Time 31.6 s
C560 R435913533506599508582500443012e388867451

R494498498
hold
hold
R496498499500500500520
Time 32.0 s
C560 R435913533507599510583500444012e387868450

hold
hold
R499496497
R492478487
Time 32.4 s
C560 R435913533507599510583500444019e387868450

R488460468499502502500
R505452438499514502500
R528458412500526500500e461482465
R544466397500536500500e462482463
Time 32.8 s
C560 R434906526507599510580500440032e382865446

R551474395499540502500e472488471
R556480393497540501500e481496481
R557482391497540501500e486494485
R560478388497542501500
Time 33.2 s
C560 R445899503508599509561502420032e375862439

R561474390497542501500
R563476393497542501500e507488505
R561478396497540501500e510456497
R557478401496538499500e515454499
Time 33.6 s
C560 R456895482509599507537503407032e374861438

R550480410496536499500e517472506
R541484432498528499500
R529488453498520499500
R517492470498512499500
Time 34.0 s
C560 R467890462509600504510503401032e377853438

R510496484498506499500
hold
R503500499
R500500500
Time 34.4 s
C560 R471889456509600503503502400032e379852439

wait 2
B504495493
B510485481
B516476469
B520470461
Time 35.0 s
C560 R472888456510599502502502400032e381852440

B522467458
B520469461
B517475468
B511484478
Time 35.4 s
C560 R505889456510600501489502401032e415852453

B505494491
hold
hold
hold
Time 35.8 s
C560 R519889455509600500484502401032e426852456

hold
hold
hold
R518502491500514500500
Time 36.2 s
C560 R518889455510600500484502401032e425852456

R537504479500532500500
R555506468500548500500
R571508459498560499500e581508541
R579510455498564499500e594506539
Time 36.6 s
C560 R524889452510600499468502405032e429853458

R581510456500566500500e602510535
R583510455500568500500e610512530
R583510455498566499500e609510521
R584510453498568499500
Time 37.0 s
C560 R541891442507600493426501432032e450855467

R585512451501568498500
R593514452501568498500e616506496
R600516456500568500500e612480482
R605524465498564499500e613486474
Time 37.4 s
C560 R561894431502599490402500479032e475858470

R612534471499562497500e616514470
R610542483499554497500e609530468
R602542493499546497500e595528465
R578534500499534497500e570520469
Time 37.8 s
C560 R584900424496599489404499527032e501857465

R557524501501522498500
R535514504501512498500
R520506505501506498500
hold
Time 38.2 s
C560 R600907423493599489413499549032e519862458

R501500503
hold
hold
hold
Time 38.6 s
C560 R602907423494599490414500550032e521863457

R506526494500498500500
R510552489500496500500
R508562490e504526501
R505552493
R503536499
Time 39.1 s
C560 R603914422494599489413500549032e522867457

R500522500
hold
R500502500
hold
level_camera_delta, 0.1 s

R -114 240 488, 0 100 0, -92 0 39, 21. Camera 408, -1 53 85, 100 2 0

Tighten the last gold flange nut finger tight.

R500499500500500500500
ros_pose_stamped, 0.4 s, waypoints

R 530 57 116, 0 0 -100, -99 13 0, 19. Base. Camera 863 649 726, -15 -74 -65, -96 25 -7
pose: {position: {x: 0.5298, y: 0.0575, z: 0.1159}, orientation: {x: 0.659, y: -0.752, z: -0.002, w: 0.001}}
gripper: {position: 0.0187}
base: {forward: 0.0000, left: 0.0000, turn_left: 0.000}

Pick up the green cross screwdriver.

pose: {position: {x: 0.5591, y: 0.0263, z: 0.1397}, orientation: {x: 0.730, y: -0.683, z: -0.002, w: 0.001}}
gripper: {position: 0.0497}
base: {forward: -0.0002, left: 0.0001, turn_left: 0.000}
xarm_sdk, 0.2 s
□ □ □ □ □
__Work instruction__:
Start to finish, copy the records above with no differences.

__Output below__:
Time 31.6 s
C560 R435913533506599508582500443012e388867451

R494498498
hold
hold
R496498499500500500520
Time 32.0 s
C560 R435913533507599510583500444012e387868450

hold
hold
R499496497
R492478487
Time 32.4 s
C560 R435913533507599510583500444019e387868450

R488460468499502502500
R505452438499514502500
R528458412500526500500e461482465
R544466397500536500500e462482463
Time 32.8 s
C560 R434906526507599510580500440032e382865446

R551474395499540502500e472488471
R556480393497540501500e481496481
R557482391497540501500e486494485
R560478388497542501500
Time 33.2 s
C560 R445899503508599509561502420032e375862439

R561474390497542501500
R563476393497542501500e507488505
R561478396497540501500e510456497
R557478401496538499500e515454499
Time 33.6 s
C560 R456895482509599507537503407032e374861438

R550480410496536499500e517472506
R541484432498528499500
R529488453498520499500
R517492470498512499500
Time 34.0 s
C560 R467890462509600504510503401032e377853438

R510496484498506499500
hold
R503500499
R500500500
Time 34.4 s
C560 R471889456509600503503502400032e379852439

wait 2
B504495493
B510485481
B516476469
B520470461
Time 35.0 s
C560 R472888456510599502502502400032e381852440

B522467458
B520469461
B517475468
B511484478
Time 35.4 s
C560 R505889456510600501489502401032e415852453

B505494491
hold
hold
hold
Time 35.8 s
C560 R519889455509600500484502401032e426852456

hold
hold
hold
R518502491500514500500
Time 36.2 s
C560 R518889455510600500484502401032e425852456

R537504479500532500500
R555506468500548500500
R571508459498560499500e581508541
R579510455498564499500e594506539
Time 36.6 s
C560 R524889452510600499468502405032e429853458

R581510456500566500500e602510535
R583510455500568500500e610512530
R583510455498566499500e609510521
R584510453498568499500
Time 37.0 s
C560 R541891442507600493426501432032e450855467

R585512451501568498500
R593514452501568498500e616506496
R600516456500568500500e612480482
R605524465498564499500e613486474
Time 37.4 s
C560 R561894431502599490402500479032e475858470

R612534471499562497500e616514470
R610542483499554497500e609530468
R602542493499546497500e595528465
R578534500499534497500e570520469
Time 37.8 s
C560 R584900424496599489404499527032e501857465

R557524501501522498500
R535514504501512498500
R520506505501506498500
hold
Time 38.2 s
C560 R600907423493599489413499549032e519862458

R501500503
hold
hold
hold
Time 38.6 s
C560 R602907423494599490414500550032e521863457

R506526494500498500500
R510552489500496500500
R508562490e504526501
R505552493
R503536499
Time 39.1 s
C560 R603914422494599489413500549032e522867457

R500522500
hold
R500502500
hold
level_camera_delta, 0.1 s

R -114 240 488, 0 100 0, -92 0 39, 21. Camera 408, -1 53 85, 100 2 0

Tighten the last gold flange nut finger tight.

R500499500500500500500
ros_pose_stamped, 0.4 s, waypoints

R 530 57 116, 0 0 -100, -99 13 0, 19. Base. Camera 863 649 726, -15 -74 -65, -96 25 -7
pose: {position: {x: 0.5298, y: 0.0575, z: 0.1159}, orientation: {x: 0.659, y: -0.752, z: -0.002, w: 0.001}}
gripper: {position: 0.0187}
base: {forward: 0.0000, left: 0.0000, turn_left: 0.000}

Pick up the green cross screwdriver.

pose: {position: {x: 0.5591, y: 0.0263, z: 0.1397}, orientation: {x: 0.730, y: -0.683, z: -0.002, w: 0.001}}
gripper: {position: 0.0497}
base: {forward: -0.0002, left: 0.0001, turn_left: 0.000}
xarm_sdk, 0.2 s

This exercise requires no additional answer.